Gladys's face-lift had not been successful. That had never been more apparent.

“Will Olie be able to find a replacement for Michael?” Charlie asked.

Wet mascara zigzagged down Gladys's pudgy cheeks and she shook her head, gulped scotch. Rose came around the partition from the kitchen, her face greasy with sweat and stress. The van must have left successfully loaded because the kitchen had quieted. Rose put an arm around Gladys's shoulders and squeezed. The dyed-black and bleached-beige heads leaned close together and looked back at Charlie with identical expressions.

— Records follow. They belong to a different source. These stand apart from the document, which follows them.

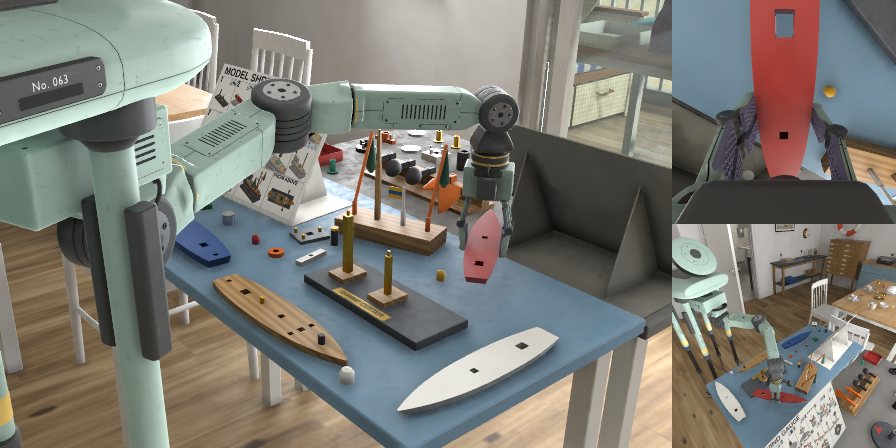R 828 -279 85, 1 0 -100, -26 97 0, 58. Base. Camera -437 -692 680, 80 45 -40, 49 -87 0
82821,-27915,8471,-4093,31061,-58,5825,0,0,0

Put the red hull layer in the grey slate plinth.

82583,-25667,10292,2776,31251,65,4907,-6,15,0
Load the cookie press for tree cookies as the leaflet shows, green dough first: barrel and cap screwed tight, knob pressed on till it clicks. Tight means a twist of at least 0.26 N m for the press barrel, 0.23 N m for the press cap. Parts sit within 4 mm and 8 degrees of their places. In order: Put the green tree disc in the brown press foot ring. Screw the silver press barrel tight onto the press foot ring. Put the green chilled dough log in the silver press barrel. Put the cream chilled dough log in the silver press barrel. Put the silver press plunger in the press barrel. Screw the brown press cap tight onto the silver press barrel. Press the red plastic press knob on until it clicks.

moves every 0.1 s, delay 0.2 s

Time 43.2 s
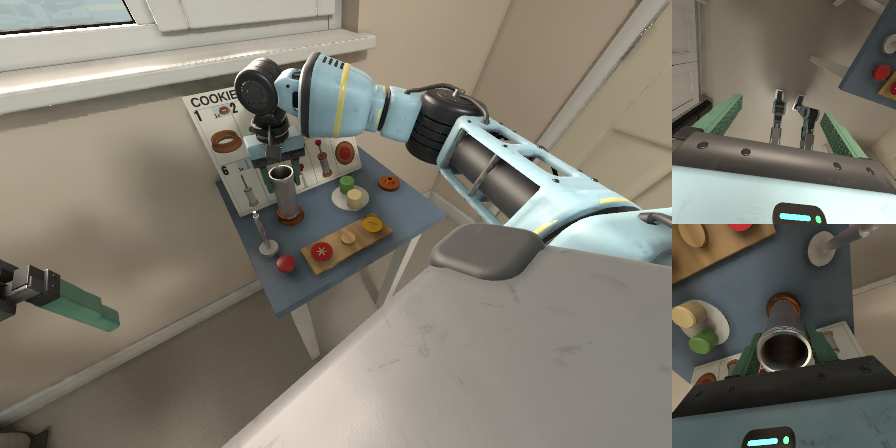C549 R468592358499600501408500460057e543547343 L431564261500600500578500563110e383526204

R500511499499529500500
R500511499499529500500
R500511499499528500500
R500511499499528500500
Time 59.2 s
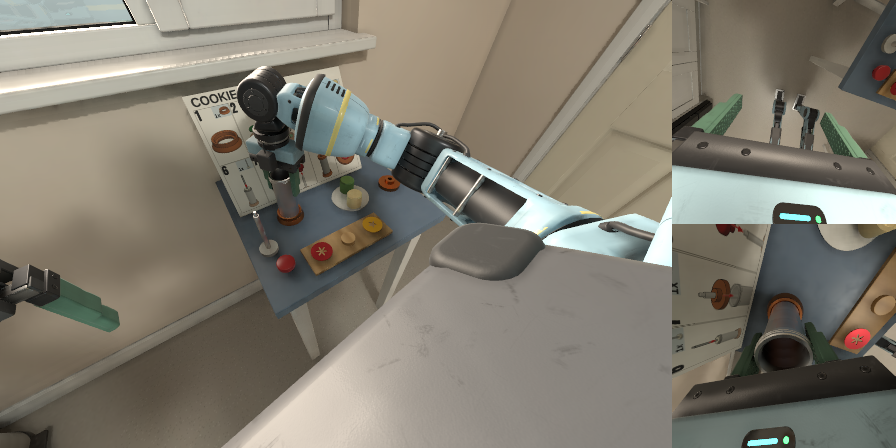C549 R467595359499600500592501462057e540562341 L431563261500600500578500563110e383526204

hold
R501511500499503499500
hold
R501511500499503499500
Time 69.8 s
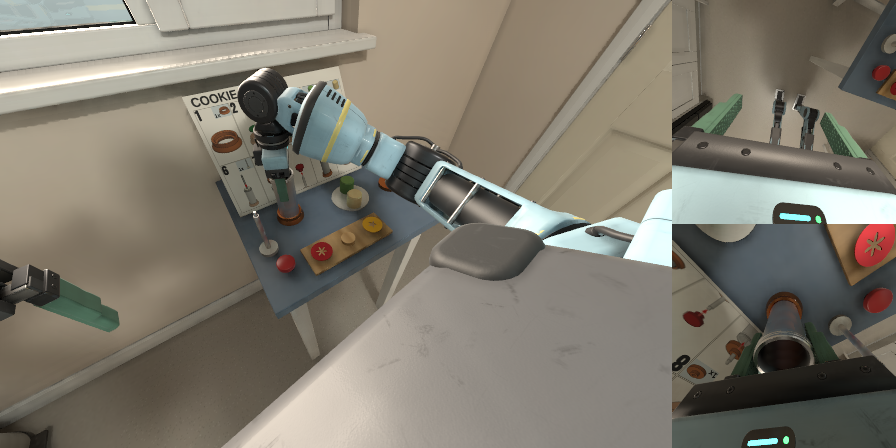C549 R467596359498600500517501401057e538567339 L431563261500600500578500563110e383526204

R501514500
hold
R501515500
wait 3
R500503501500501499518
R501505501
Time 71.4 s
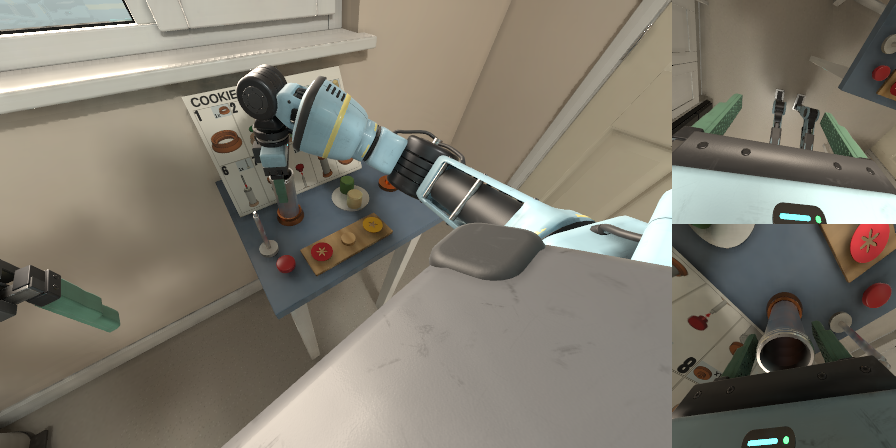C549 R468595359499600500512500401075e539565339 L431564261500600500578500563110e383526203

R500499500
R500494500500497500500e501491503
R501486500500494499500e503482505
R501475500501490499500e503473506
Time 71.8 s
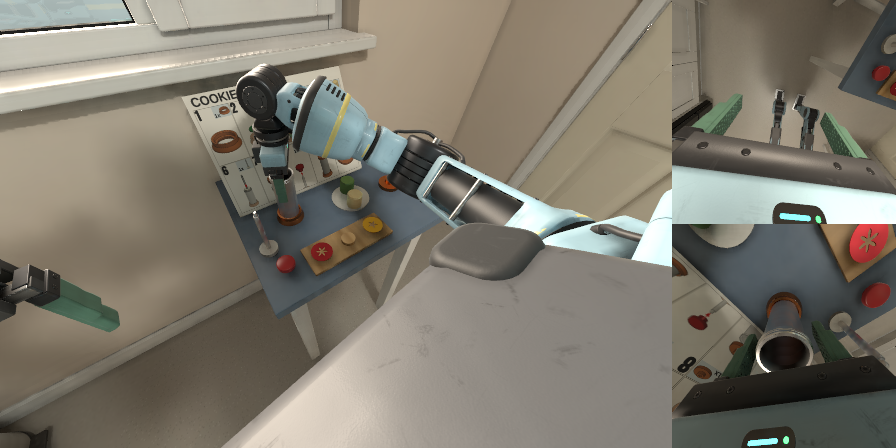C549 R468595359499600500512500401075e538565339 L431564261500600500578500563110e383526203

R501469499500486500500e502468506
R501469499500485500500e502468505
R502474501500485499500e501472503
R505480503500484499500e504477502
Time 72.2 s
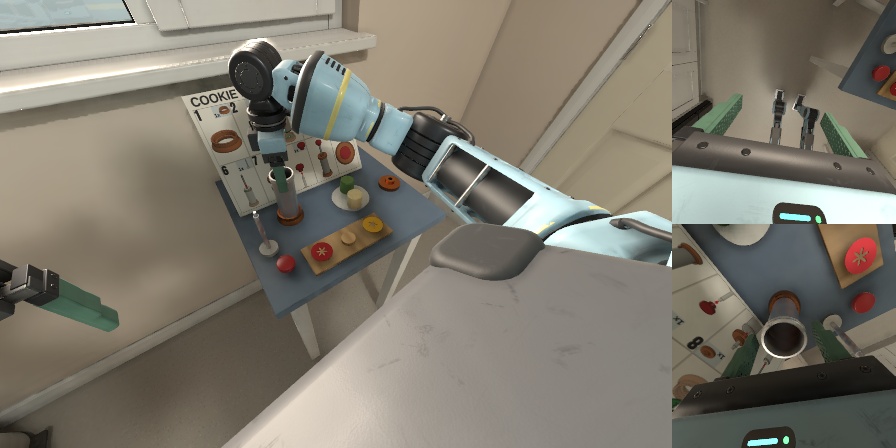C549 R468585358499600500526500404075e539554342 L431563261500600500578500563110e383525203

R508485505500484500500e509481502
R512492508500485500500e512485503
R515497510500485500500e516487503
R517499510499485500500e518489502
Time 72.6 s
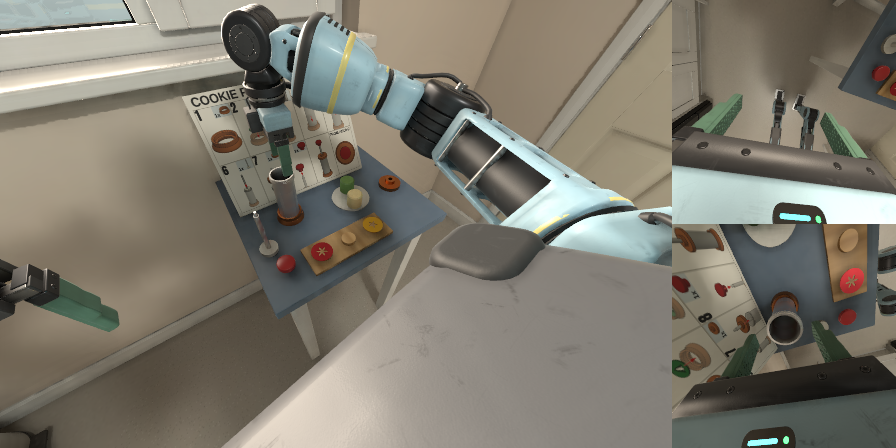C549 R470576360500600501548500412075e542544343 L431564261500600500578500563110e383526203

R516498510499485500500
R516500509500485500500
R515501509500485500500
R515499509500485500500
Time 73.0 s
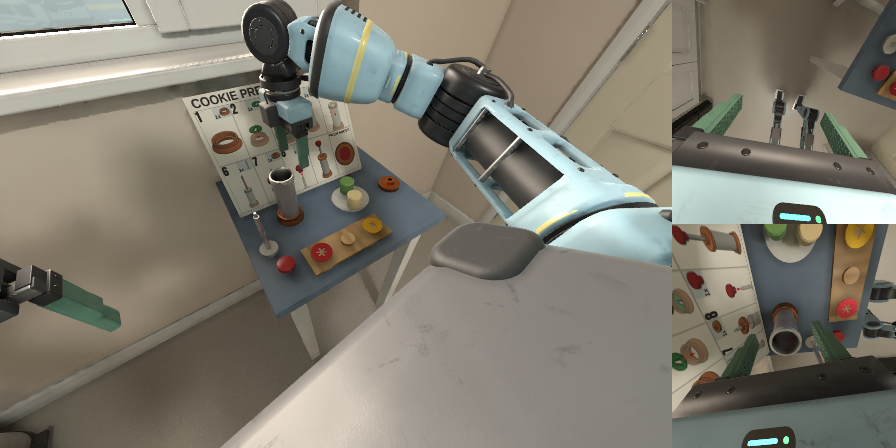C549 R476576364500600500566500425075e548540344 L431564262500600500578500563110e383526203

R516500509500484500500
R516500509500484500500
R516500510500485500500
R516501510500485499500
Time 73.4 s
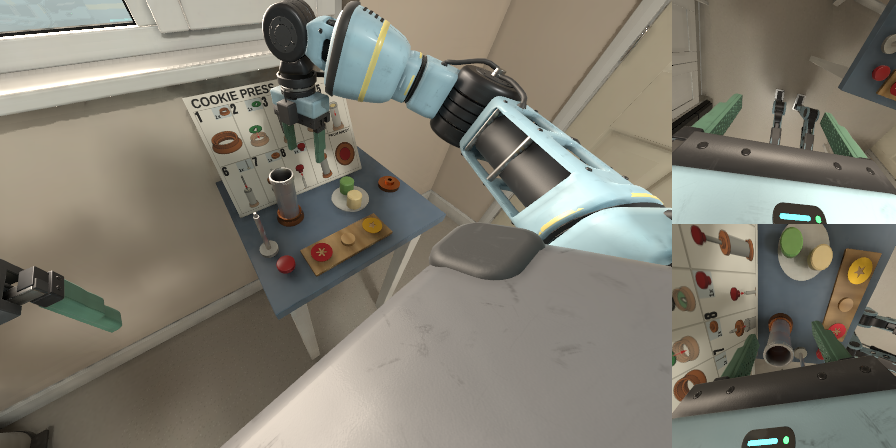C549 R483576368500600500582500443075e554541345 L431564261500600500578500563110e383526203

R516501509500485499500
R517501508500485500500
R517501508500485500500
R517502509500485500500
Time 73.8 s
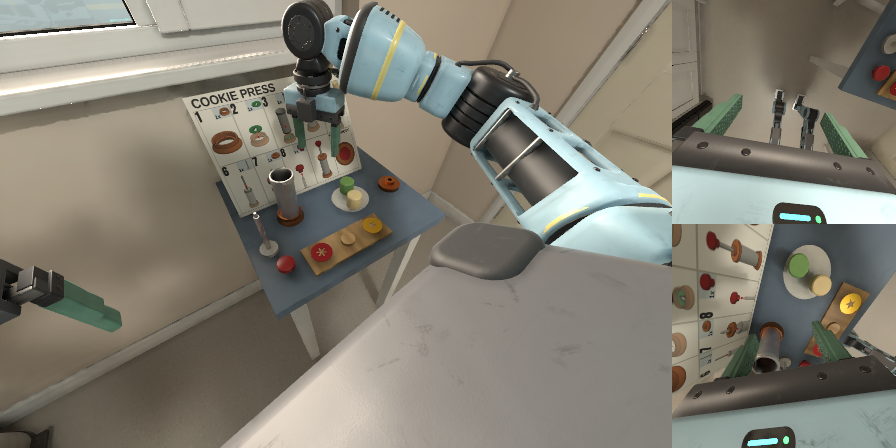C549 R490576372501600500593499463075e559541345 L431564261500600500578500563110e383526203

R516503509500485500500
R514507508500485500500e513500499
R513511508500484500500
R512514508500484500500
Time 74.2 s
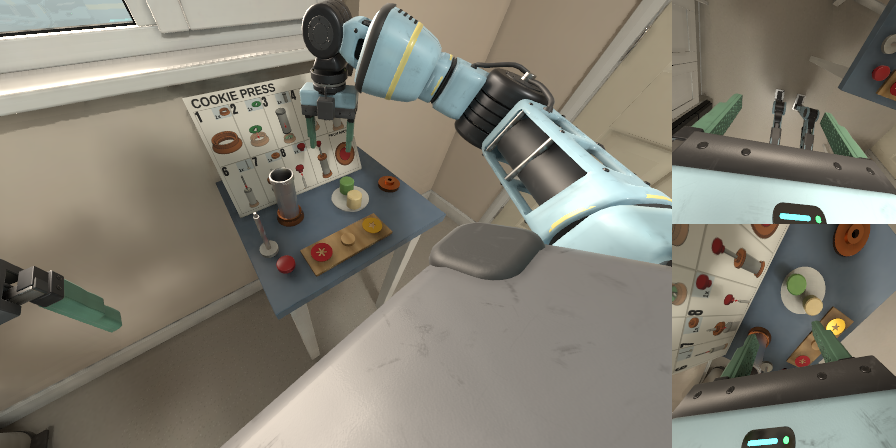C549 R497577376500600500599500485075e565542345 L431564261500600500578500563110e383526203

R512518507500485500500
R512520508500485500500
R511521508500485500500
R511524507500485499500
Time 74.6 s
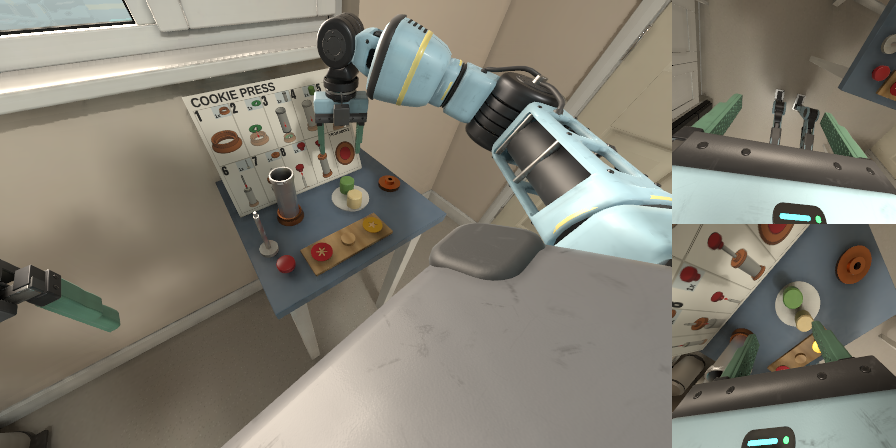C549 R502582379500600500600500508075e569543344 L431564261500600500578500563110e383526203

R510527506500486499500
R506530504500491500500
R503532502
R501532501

“Sisters?” Charlie ventured.

“Half.” Rose led her half sister back to her stool and fixed Charlie another drink on the house. “Were you out there? Did you see Michael?” When Charlie nodded, Rose asked, “Was he really dead? For sure?”

Charlie nodded again, finished her old drink, and started the new, trying to push away the mind shot of Michael Cermack half out of the red Ferrari with surf suds sticking in his hair.

Gladys choked off a sob. “He must have been drunk.”

It was the sheriff of Moot County who came to pick up Charlie. He looked the color of abused aluminum again and glanced pointedly from Charlie to Gladys to Rose.